In the instant case, the claimant on 10.05.1998, while travelling in a lorry along with his goods, the lorry turned turtle and he sustained fracture injuries.   He claimed to have taken treatment in a government hospital for eight days.  Instead of brining proof from an orthopedic surgeon, he submitted a wound certificate  issued by the Casualty Medical Officer.  The bills submitted to support his cost of treatment amounting to Rs.25,000/-  some medical bills were submitted and the date of the bills varied from the period of treatment.  Even the name mentioned in the medical bill did not reflect the name of the claimant. 

A doctor practicing  at the Government General hospital, Kurnool, certified that  there was ” nonunion of  medial malleolus and estimated the disability at 15 to 20 per cent. “   But the doctor had not prescribed  any medicines  nor treated the claimant for the condition, which again raised questions  about the authenticity of the medical certificate, said the judgment.    As the medical certificate was not categorical  or conclusive above the nature of disability i.e., temporary or permanent, the  Judge deemed it appropriate to  “consider the matter afresh” to ascertain the genuineness of the claim.
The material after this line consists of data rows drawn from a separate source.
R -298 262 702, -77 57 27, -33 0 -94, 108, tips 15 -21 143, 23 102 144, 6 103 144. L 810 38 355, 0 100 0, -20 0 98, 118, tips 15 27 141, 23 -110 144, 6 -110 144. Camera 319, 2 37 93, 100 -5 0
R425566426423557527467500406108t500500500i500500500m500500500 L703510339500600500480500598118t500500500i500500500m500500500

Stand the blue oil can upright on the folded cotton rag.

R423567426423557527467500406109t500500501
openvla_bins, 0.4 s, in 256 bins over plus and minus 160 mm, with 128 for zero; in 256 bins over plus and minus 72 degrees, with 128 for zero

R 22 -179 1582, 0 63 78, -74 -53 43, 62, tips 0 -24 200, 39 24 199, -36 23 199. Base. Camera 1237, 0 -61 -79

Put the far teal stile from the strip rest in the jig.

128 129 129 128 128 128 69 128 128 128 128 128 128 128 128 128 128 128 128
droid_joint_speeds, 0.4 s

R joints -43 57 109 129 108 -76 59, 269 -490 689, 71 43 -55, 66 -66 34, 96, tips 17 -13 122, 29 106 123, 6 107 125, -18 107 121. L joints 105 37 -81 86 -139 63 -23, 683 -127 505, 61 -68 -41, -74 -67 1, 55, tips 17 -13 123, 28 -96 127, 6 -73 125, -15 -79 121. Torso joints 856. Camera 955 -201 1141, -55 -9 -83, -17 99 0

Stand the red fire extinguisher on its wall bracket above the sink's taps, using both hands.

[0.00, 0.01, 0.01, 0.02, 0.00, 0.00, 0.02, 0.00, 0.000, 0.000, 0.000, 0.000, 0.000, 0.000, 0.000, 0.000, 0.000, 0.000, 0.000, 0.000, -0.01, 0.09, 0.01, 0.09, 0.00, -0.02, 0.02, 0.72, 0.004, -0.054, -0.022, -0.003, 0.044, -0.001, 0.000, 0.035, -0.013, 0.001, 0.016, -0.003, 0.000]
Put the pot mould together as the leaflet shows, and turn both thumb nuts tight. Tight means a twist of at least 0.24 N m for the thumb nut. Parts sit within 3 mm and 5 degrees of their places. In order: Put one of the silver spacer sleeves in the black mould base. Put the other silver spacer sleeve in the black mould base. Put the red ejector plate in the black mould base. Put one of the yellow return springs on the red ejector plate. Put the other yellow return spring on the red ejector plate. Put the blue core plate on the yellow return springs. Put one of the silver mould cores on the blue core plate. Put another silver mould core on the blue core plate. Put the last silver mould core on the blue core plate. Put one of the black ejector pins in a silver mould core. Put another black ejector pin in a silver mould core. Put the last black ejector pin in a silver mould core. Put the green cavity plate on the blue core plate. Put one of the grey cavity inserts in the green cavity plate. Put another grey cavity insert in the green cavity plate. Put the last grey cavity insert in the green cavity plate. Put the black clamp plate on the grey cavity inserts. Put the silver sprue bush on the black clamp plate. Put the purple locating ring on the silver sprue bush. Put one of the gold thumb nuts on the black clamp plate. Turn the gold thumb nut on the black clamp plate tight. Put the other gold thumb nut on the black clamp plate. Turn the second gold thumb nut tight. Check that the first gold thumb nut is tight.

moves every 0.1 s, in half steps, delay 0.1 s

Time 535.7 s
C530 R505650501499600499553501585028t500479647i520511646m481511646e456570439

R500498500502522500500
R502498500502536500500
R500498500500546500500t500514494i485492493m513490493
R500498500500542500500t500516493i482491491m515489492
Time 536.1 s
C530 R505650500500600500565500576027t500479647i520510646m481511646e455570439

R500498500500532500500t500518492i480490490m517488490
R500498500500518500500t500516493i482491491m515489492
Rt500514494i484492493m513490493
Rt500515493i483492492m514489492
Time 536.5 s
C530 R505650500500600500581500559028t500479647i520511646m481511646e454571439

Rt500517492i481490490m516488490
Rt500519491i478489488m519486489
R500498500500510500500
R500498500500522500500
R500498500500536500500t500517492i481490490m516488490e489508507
The case was sent to the Claim Tribunal for examination of the doctor, who treated the claimant  at the Government hospital at Kurnool.  Further, the Judge has directed  the Inspector General of Police to make it mandatory  requirement to send the F.I.R. within thirty days, as well as the charge-sheet after completion of investigation, reflecting facts of the accident as required under the Motor Vehicle Act, to the Claims Tribunal having competent jurisdiction over the area, where the accident had taken place.

The Court made in mandatory for the investigating officer  dealing with the accident to  inform the  local field officer of the insurance company with which the vehicle  involved in the accident is insured so that he can make his-own  enquiries about the accident. For that purpose, all the insurance companies have to furnish the details of their local Field Inspector to the concerned police station. 
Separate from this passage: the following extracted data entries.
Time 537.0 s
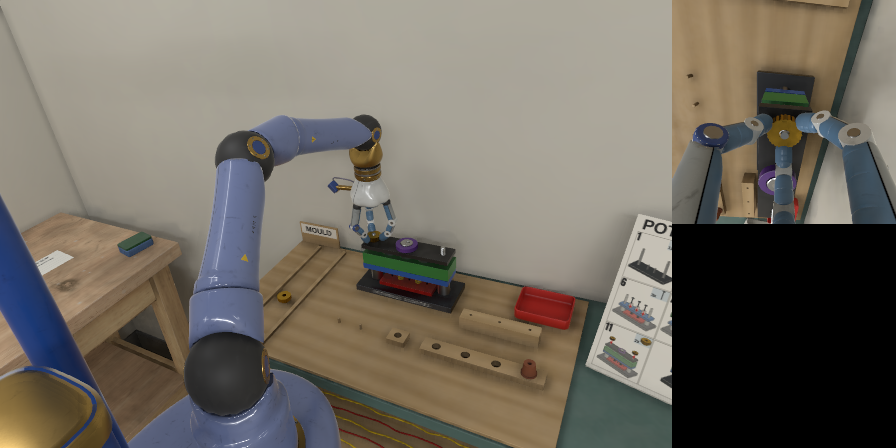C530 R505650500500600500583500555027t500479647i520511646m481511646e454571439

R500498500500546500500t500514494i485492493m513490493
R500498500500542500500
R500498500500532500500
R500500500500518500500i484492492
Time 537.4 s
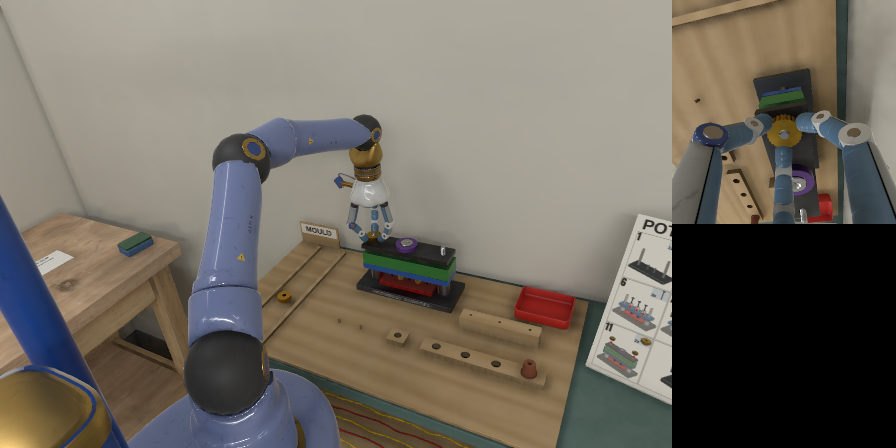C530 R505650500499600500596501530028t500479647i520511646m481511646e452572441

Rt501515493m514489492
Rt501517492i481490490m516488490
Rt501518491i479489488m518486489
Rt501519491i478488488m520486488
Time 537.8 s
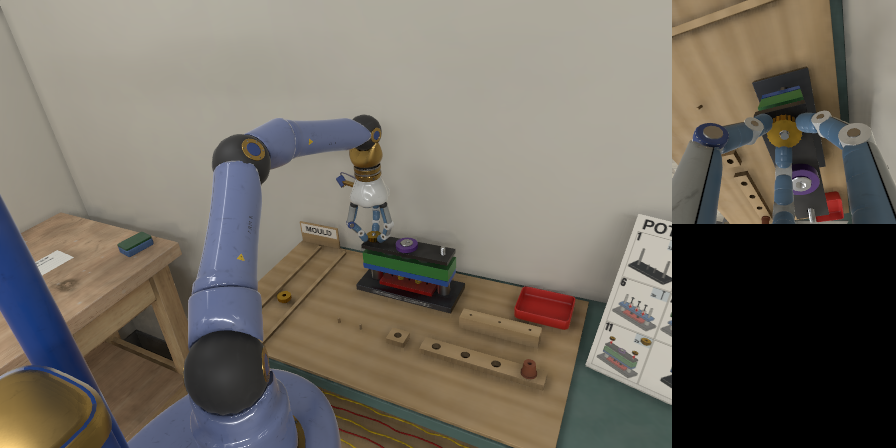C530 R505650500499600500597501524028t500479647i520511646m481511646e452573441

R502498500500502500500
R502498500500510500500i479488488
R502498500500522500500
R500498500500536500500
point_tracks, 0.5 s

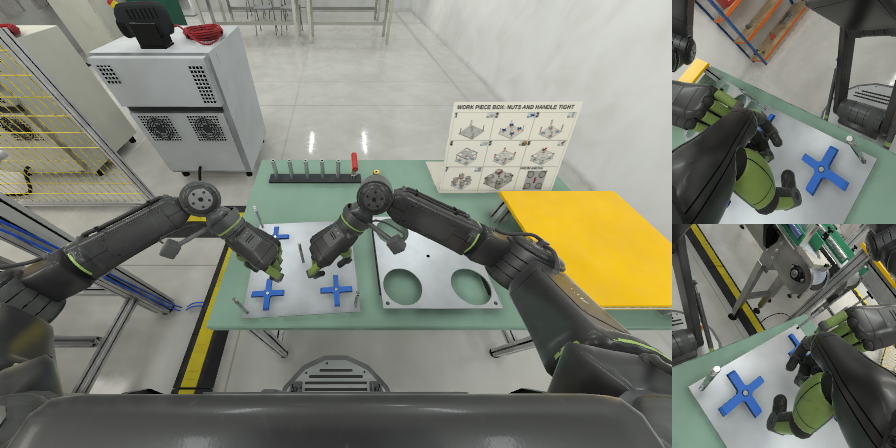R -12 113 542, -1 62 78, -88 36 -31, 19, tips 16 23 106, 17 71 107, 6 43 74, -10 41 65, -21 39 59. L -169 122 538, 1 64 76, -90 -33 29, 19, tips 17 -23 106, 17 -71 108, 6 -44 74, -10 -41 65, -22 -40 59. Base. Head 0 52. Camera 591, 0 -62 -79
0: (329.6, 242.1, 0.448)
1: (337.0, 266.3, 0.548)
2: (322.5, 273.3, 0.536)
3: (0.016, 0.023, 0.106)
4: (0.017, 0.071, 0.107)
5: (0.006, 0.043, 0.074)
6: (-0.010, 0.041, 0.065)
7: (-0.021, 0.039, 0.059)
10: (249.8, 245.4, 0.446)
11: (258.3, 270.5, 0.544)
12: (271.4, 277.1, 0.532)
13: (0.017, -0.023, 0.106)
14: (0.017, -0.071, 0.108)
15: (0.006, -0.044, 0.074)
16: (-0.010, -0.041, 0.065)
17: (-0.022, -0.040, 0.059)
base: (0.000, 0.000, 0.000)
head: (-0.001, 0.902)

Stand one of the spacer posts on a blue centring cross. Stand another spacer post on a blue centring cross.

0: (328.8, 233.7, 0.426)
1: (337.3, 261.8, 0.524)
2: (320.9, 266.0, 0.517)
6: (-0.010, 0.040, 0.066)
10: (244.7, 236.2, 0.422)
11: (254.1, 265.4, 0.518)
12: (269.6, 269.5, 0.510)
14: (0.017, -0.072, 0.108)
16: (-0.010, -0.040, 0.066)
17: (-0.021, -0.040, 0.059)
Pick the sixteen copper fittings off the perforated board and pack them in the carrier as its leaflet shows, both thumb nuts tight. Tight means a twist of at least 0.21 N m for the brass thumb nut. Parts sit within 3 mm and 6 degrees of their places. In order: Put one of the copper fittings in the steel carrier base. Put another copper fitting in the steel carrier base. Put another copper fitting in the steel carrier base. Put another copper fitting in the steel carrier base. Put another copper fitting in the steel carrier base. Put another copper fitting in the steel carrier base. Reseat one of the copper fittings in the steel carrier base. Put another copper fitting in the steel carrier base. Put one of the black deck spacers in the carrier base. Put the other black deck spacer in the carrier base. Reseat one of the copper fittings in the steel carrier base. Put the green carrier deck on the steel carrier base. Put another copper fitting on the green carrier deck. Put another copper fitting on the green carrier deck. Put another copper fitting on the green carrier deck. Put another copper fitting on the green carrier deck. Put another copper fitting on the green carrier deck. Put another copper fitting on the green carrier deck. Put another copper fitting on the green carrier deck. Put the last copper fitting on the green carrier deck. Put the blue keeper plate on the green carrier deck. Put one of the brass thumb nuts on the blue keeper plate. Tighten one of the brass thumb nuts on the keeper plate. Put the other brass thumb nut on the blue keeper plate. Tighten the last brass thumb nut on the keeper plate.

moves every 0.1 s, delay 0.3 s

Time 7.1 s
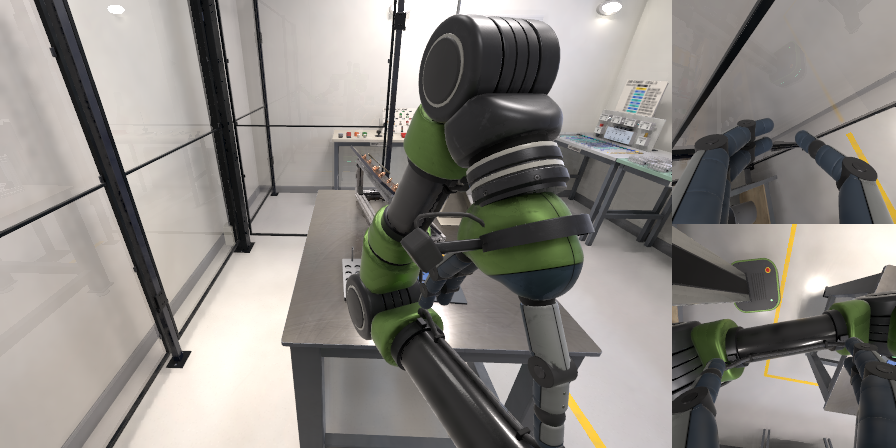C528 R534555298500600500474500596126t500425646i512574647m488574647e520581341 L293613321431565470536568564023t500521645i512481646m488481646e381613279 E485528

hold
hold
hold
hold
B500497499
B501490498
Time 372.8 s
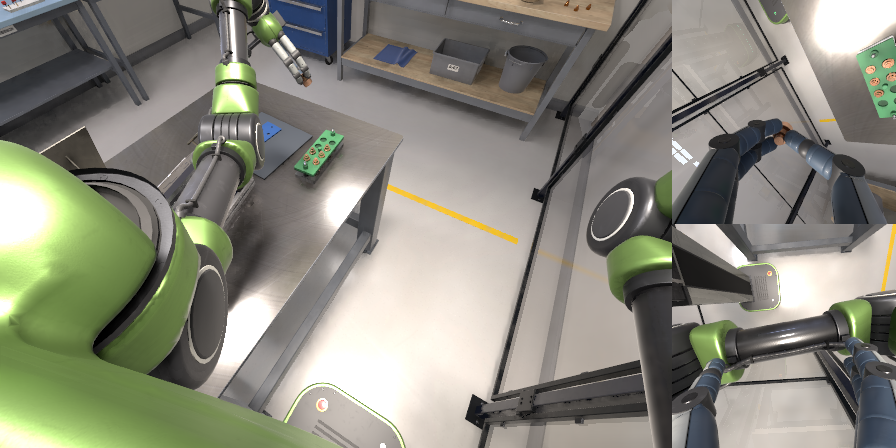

The judge said the Motor Accidents Claims Tribunal hereinafter shall immediately call for the F.I.R. and see that the investigating officers file the charge-sheets and in cases  where they have not received the F.I.Rs they shall insist on sending them, as required under Section 158(6) of the Motor Vehicle Act, 1988 forthwith.
The Court has directed the Tribunal to keep a watch on the doctors giving evidence in accident cases and if the  doctor “is a stock witness” matter should be intimated to the Indian Medical Council for taking suitable action. After a lapse of time if a private doctor treats any  person involved  in the accident, he shall maintain the record relating to the treatment given by him and must justify his action in treating the patient in the court when summoned to give evidence.

 If the claimant has filed the  claim petition at his native place, the concerned Tribunal shall call for the records relating to the investigation from the Tribunal having jurisdiction over the place where the accident had taken place.  
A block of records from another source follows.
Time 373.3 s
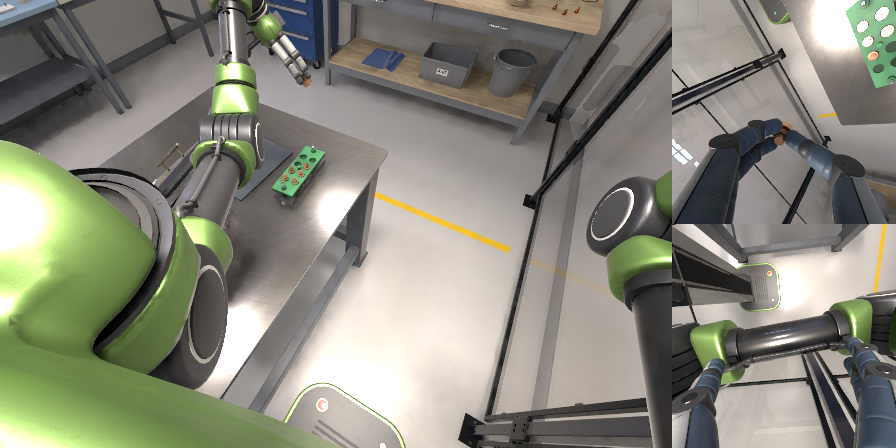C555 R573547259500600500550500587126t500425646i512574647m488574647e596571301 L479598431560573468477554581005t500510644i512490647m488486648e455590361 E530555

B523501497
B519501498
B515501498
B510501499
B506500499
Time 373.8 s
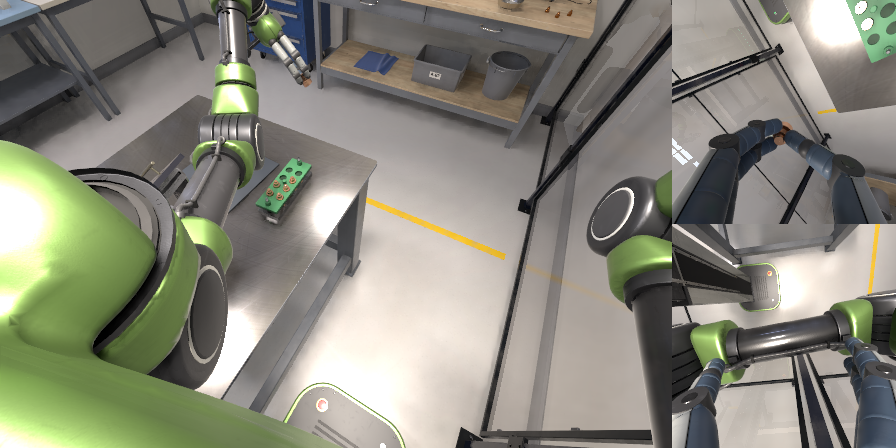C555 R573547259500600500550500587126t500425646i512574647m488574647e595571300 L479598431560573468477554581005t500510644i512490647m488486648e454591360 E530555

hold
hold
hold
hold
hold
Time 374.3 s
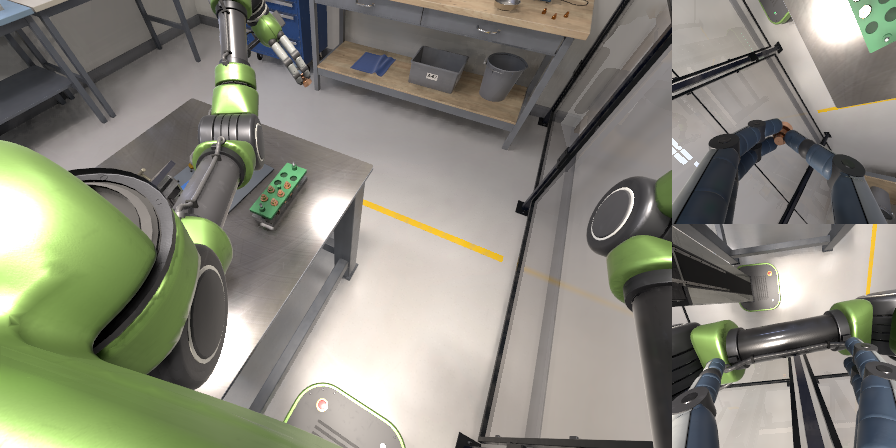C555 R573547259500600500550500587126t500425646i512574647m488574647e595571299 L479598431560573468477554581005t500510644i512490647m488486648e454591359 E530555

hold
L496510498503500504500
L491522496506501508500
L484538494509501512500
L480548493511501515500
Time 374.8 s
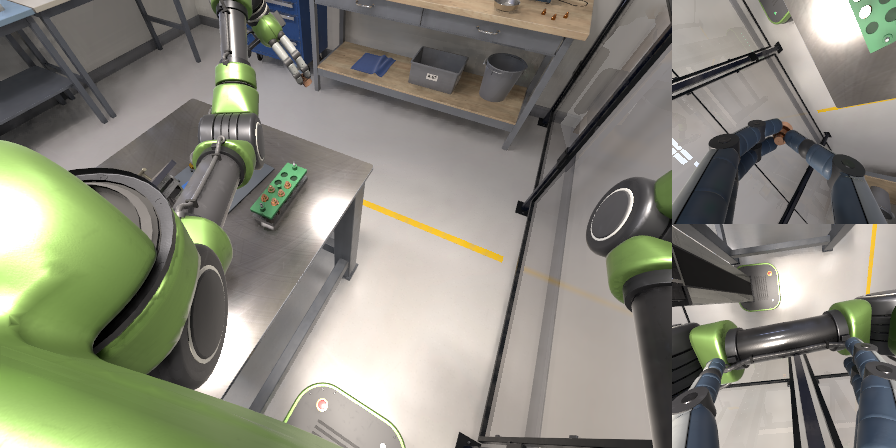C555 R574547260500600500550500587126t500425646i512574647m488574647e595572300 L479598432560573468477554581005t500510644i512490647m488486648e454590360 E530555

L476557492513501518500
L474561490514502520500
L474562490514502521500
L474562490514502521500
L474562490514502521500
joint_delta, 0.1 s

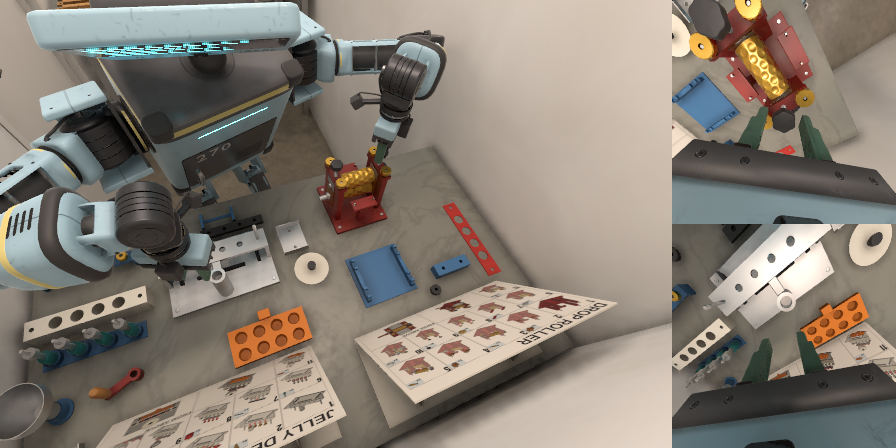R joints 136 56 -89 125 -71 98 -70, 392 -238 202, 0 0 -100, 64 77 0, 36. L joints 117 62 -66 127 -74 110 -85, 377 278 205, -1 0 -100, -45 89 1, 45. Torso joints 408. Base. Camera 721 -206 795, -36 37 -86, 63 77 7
Disposing the case, Justice  B. Swamy said, “most of  the empanelled advocates in the lower courts are not representing their cases properly and not taking even minimum  professional care required to protect  their interest with the result most of the compensation cases are going in favor of  claimants and against the respondents.”  The judge wondered  whether “there is a racket working in the direction of creating fictitious and non-existent accidents for claiming large amounts as compensation and defrauding  the insurance companies.”

Third  party motor claims refer to the claims of compensation for injury or death of the driver or passengers in a vehicle, in case it meets with an accident.  It is a bleeding portfolio for general insurance companies.  In 2010, the industry took a hit of Rs.10,250 crores on account of commercial third party motor pool loss, according to figures published in the IRDA web site.